A Gay-Friendly Church?

The one fortunate aspect of the bishop’s campaign against LGBT people is that it has been singularly ineffective. Polling by the Public Religion Research Institute makes clear that almost three-quarters of Catholics support either marriage equality or civil unions, and that we back legal protections for LGBT people in the workplace (73 percent), in the military (63 percent), and in adoptions (60 percent) by significant margins.

We are, in other words, an extremely gay-friendly church; and while it has taken a while for this fact to filter out beneath the bluster of our bishops and their lobbyists, political leaders have begun to take note. A Catholic governor and Catholic legislators made marriage equality a reality in New York. A Catholic governor and legislators passed civil unions into law in Illinois. Heavily Catholic Rhode Island passed a civil union bill over the protests of Bishop Thomas Tobin of Providence, and a Catholic governor has promised to permit same-sex couples to marry in Maryland, if the legislature will only put the bill on his desk.

A few days after Archbishop Gomez announced his opposition to the legislation requiring California schools to give an accurate recounting of the nation’s history. Gov. Jerry Brown, a Roman Catholic, signed it into law.

Those of us who support equality for LGBT people in civil society do so not in spite of our Catholic faith but because of it. We learned in childhood that Jesus moved freely among the outcast and the marginalized, that he warned his followers to judge not lest they be judged, and that he taught that our neighbor was not the priest who passed the beaten traveller on the other side of the road to avoid ritual impurity, but the hated Samaritan who bound up his wounds, and paid for his care.

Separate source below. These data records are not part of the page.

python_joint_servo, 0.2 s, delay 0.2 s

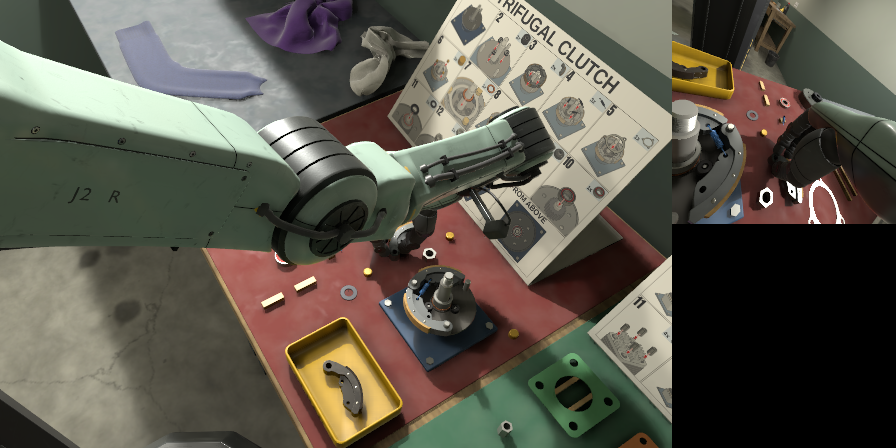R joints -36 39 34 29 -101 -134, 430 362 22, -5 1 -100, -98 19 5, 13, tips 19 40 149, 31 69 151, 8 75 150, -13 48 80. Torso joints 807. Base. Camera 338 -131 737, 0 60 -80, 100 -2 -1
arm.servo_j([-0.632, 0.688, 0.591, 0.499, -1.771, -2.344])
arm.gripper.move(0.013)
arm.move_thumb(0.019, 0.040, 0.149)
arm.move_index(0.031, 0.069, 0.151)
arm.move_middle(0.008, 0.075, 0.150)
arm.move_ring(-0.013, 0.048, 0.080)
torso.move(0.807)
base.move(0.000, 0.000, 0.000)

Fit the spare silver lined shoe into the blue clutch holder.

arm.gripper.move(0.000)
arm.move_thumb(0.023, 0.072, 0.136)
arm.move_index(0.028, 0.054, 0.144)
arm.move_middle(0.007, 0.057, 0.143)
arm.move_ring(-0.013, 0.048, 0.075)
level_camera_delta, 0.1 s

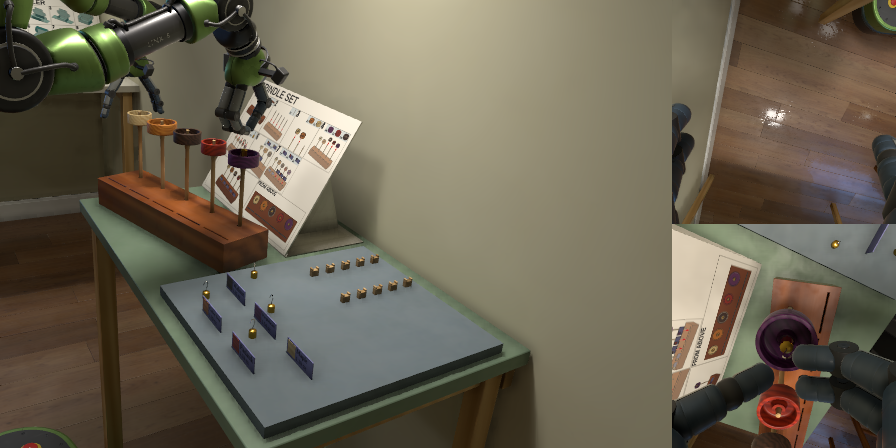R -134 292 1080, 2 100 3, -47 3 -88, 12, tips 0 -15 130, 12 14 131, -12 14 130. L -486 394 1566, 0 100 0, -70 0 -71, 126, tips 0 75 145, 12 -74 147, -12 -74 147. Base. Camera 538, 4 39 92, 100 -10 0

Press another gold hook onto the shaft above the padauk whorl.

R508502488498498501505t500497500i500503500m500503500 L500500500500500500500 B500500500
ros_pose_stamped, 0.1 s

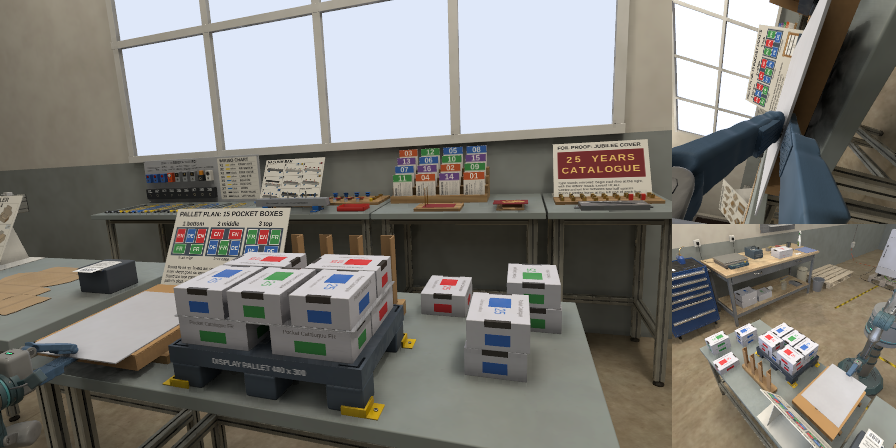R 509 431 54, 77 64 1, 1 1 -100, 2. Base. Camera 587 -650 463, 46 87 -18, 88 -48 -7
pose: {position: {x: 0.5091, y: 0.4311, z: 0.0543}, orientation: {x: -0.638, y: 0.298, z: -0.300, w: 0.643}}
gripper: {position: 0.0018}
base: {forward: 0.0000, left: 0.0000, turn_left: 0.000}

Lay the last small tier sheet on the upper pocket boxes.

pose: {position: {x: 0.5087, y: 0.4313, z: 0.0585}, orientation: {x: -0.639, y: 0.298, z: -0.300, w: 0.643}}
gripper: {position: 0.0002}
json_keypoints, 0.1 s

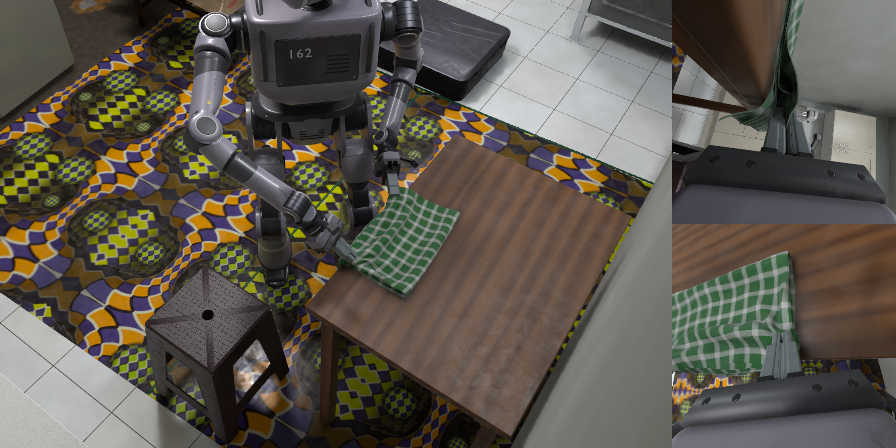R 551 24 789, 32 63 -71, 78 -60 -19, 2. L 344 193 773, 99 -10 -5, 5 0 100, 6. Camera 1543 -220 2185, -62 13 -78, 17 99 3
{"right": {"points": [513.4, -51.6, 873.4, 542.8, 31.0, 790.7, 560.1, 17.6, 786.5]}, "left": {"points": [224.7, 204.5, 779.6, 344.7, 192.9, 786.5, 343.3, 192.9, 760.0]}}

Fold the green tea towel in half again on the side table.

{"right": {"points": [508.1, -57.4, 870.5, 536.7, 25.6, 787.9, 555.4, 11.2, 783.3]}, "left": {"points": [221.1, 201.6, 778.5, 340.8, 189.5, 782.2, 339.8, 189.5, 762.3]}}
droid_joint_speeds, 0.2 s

We learned later that the Church’s teachings on social justice compelled us to act as advocates for fairness, justice, and individual dignity, that its teachings on politics instructed us to vote for the common good, and that in making moral decisions, we were to follow the promptings of our own well-formed consciences.

There are times, it seems, when our hierarchy is so committed to cultivating political power, and deploying our Church’s resources in contemporary culture wars, that they expect us to forget all of this. We won’t.

As Philadelphia Burns

Last week, the Vatican announced that it had appointed Archbishop Charles Chaput of Denver as the new archbishop of Philadelphia. The clergy abuse scandal that has badly damaged the hierarchy’s credibility is still spinning out of control in Philadelphia, and Pope Benedict XVI clearly thinks that Archbishop Chaput is the right man for a difficult job.

We would only note that in his previous post, he supported a parish priest who expelled a girl from a Catholic school because her parents were lesbians. The archbishop argued that parents must be able to cooperate with Catholic schools in the education of their children, and that those who do not embrace Church doctrine cannot do so.

This was not an argument he employed against Protestants, or non-Christians, or children whose parents had remarried after a divorce. It was employed exclusively against lesbian parents. Because in the theological universe that our bishops are constructing to support their personal biases, there is sin, and then there is gay sin, and gay sin is so much worse.